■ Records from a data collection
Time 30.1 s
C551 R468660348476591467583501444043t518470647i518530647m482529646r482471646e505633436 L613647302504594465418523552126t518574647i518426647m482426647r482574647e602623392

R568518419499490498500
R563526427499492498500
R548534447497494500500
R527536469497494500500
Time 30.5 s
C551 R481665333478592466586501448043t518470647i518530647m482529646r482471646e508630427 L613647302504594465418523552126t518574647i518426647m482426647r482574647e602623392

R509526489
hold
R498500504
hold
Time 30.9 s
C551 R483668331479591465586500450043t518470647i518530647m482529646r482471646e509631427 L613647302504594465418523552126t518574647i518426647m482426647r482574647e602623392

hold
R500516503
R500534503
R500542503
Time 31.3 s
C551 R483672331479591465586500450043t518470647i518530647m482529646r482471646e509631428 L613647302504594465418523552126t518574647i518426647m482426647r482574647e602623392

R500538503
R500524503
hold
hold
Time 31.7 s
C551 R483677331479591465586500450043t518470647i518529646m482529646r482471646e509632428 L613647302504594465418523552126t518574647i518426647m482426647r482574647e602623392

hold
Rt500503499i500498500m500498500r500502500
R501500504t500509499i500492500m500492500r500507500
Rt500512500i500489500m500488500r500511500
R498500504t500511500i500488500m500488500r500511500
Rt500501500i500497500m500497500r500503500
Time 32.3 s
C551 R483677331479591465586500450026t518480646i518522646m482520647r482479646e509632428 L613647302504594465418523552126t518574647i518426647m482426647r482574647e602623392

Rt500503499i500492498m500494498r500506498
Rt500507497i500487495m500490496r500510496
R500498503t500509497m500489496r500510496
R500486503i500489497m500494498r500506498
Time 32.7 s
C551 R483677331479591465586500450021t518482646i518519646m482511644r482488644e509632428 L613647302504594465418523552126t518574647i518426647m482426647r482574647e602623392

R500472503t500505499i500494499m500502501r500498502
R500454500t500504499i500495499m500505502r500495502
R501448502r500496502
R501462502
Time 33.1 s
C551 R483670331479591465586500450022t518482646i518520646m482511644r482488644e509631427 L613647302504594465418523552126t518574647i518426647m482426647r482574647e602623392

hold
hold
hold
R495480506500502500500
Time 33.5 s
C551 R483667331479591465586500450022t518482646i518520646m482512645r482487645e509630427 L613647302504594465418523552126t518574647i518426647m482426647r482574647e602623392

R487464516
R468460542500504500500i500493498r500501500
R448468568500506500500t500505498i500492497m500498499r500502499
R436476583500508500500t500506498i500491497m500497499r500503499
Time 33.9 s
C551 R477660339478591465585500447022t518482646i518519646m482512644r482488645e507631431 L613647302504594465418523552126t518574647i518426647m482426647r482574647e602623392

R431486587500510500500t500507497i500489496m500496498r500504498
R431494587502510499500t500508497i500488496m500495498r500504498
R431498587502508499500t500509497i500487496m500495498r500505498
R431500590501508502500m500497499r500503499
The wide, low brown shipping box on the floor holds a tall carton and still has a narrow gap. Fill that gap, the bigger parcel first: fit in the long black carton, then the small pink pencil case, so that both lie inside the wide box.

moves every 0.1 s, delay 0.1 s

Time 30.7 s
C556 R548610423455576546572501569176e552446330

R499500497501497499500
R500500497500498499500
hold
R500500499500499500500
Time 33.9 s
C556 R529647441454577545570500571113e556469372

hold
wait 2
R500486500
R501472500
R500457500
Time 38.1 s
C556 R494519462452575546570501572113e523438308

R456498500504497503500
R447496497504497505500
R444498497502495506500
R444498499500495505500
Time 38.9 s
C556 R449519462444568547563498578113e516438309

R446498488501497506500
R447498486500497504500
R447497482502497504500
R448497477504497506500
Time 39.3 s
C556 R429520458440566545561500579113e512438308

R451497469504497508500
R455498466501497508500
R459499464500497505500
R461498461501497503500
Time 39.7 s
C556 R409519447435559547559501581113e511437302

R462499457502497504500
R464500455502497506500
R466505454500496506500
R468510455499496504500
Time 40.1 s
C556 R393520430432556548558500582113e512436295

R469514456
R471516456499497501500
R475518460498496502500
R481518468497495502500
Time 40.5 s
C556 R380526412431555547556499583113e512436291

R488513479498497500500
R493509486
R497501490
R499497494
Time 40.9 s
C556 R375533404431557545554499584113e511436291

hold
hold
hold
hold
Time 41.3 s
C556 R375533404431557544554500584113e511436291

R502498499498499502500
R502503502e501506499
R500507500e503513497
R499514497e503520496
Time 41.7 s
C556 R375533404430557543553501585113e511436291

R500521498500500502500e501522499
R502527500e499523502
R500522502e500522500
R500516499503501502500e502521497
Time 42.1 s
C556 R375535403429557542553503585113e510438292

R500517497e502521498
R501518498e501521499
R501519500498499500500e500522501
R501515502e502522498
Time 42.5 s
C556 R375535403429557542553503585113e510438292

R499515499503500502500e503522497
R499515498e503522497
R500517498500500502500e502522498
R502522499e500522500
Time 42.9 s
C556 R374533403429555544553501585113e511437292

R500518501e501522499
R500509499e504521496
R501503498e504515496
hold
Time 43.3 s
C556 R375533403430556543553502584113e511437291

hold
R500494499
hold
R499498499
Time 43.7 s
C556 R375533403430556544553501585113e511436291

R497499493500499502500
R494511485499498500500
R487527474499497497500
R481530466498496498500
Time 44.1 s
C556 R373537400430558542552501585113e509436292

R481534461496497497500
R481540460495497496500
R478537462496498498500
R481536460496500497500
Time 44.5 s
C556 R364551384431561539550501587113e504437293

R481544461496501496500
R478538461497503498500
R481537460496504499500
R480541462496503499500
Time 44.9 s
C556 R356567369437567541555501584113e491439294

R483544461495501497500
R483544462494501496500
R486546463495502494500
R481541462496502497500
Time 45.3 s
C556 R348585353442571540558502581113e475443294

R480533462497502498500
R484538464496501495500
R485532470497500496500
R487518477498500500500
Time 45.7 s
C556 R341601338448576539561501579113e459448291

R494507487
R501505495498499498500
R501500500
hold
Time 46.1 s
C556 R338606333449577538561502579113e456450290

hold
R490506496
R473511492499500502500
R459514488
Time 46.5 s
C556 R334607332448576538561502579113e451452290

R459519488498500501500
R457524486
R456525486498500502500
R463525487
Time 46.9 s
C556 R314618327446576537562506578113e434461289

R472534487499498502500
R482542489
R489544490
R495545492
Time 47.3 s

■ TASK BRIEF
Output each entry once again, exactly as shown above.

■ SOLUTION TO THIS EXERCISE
Time 30.1 s
C551 R468660348476591467583501444043t518470647i518530647m482529646r482471646e505633436 L613647302504594465418523552126t518574647i518426647m482426647r482574647e602623392

R568518419499490498500
R563526427499492498500
R548534447497494500500
R527536469497494500500
Time 30.5 s
C551 R481665333478592466586501448043t518470647i518530647m482529646r482471646e508630427 L613647302504594465418523552126t518574647i518426647m482426647r482574647e602623392

R509526489
hold
R498500504
hold
Time 30.9 s
C551 R483668331479591465586500450043t518470647i518530647m482529646r482471646e509631427 L613647302504594465418523552126t518574647i518426647m482426647r482574647e602623392

hold
R500516503
R500534503
R500542503
Time 31.3 s
C551 R483672331479591465586500450043t518470647i518530647m482529646r482471646e509631428 L613647302504594465418523552126t518574647i518426647m482426647r482574647e602623392

R500538503
R500524503
hold
hold
Time 31.7 s
C551 R483677331479591465586500450043t518470647i518529646m482529646r482471646e509632428 L613647302504594465418523552126t518574647i518426647m482426647r482574647e602623392

hold
Rt500503499i500498500m500498500r500502500
R501500504t500509499i500492500m500492500r500507500
Rt500512500i500489500m500488500r500511500
R498500504t500511500i500488500m500488500r500511500
Rt500501500i500497500m500497500r500503500
Time 32.3 s
C551 R483677331479591465586500450026t518480646i518522646m482520647r482479646e509632428 L613647302504594465418523552126t518574647i518426647m482426647r482574647e602623392

Rt500503499i500492498m500494498r500506498
Rt500507497i500487495m500490496r500510496
R500498503t500509497m500489496r500510496
R500486503i500489497m500494498r500506498
Time 32.7 s
C551 R483677331479591465586500450021t518482646i518519646m482511644r482488644e509632428 L613647302504594465418523552126t518574647i518426647m482426647r482574647e602623392

R500472503t500505499i500494499m500502501r500498502
R500454500t500504499i500495499m500505502r500495502
R501448502r500496502
R501462502
Time 33.1 s
C551 R483670331479591465586500450022t518482646i518520646m482511644r482488644e509631427 L613647302504594465418523552126t518574647i518426647m482426647r482574647e602623392

hold
hold
hold
R495480506500502500500
Time 33.5 s
C551 R483667331479591465586500450022t518482646i518520646m482512645r482487645e509630427 L613647302504594465418523552126t518574647i518426647m482426647r482574647e602623392

R487464516
R468460542500504500500i500493498r500501500
R448468568500506500500t500505498i500492497m500498499r500502499
R436476583500508500500t500506498i500491497m500497499r500503499
Time 33.9 s
C551 R477660339478591465585500447022t518482646i518519646m482512644r482488645e507631431 L613647302504594465418523552126t518574647i518426647m482426647r482574647e602623392

R431486587500510500500t500507497i500489496m500496498r500504498
R431494587502510499500t500508497i500488496m500495498r500504498
R431498587502508499500t500509497i500487496m500495498r500505498
R431500590501508502500m500497499r500503499
The wide, low brown shipping box on the floor holds a tall carton and still has a narrow gap. Fill that gap, the bigger parcel first: fit in the long black carton, then the small pink pencil case, so that both lie inside the wide box.

moves every 0.1 s, delay 0.1 s

Time 30.7 s
C556 R548610423455576546572501569176e552446330

R499500497501497499500
R500500497500498499500
hold
R500500499500499500500
Time 33.9 s
C556 R529647441454577545570500571113e556469372

hold
wait 2
R500486500
R501472500
R500457500
Time 38.1 s
C556 R494519462452575546570501572113e523438308

R456498500504497503500
R447496497504497505500
R444498497502495506500
R444498499500495505500
Time 38.9 s
C556 R449519462444568547563498578113e516438309

R446498488501497506500
R447498486500497504500
R447497482502497504500
R448497477504497506500
Time 39.3 s
C556 R429520458440566545561500579113e512438308

R451497469504497508500
R455498466501497508500
R459499464500497505500
R461498461501497503500
Time 39.7 s
C556 R409519447435559547559501581113e511437302

R462499457502497504500
R464500455502497506500
R466505454500496506500
R468510455499496504500
Time 40.1 s
C556 R393520430432556548558500582113e512436295

R469514456
R471516456499497501500
R475518460498496502500
R481518468497495502500
Time 40.5 s
C556 R380526412431555547556499583113e512436291

R488513479498497500500
R493509486
R497501490
R499497494
Time 40.9 s
C556 R375533404431557545554499584113e511436291

hold
hold
hold
hold
Time 41.3 s
C556 R375533404431557544554500584113e511436291

R502498499498499502500
R502503502e501506499
R500507500e503513497
R499514497e503520496
Time 41.7 s
C556 R375533404430557543553501585113e511436291

R500521498500500502500e501522499
R502527500e499523502
R500522502e500522500
R500516499503501502500e502521497
Time 42.1 s
C556 R375535403429557542553503585113e510438292

R500517497e502521498
R501518498e501521499
R501519500498499500500e500522501
R501515502e502522498
Time 42.5 s
C556 R375535403429557542553503585113e510438292

R499515499503500502500e503522497
R499515498e503522497
R500517498500500502500e502522498
R502522499e500522500
Time 42.9 s
C556 R374533403429555544553501585113e511437292

R500518501e501522499
R500509499e504521496
R501503498e504515496
hold
Time 43.3 s
C556 R375533403430556543553502584113e511437291

hold
R500494499
hold
R499498499
Time 43.7 s
C556 R375533403430556544553501585113e511436291

R497499493500499502500
R494511485499498500500
R487527474499497497500
R481530466498496498500
Time 44.1 s
C556 R373537400430558542552501585113e509436292

R481534461496497497500
R481540460495497496500
R478537462496498498500
R481536460496500497500
Time 44.5 s
C556 R364551384431561539550501587113e504437293

R481544461496501496500
R478538461497503498500
R481537460496504499500
R480541462496503499500
Time 44.9 s
C556 R356567369437567541555501584113e491439294

R483544461495501497500
R483544462494501496500
R486546463495502494500
R481541462496502497500
Time 45.3 s
C556 R348585353442571540558502581113e475443294

R480533462497502498500
R484538464496501495500
R485532470497500496500
R487518477498500500500
Time 45.7 s
C556 R341601338448576539561501579113e459448291

R494507487
R501505495498499498500
R501500500
hold
Time 46.1 s
C556 R338606333449577538561502579113e456450290

hold
R490506496
R473511492499500502500
R459514488
Time 46.5 s
C556 R334607332448576538561502579113e451452290

R459519488498500501500
R457524486
R456525486498500502500
R463525487
Time 46.9 s
C556 R314618327446576537562506578113e434461289

R472534487499498502500
R482542489
R489544490
R495545492
Time 47.3 s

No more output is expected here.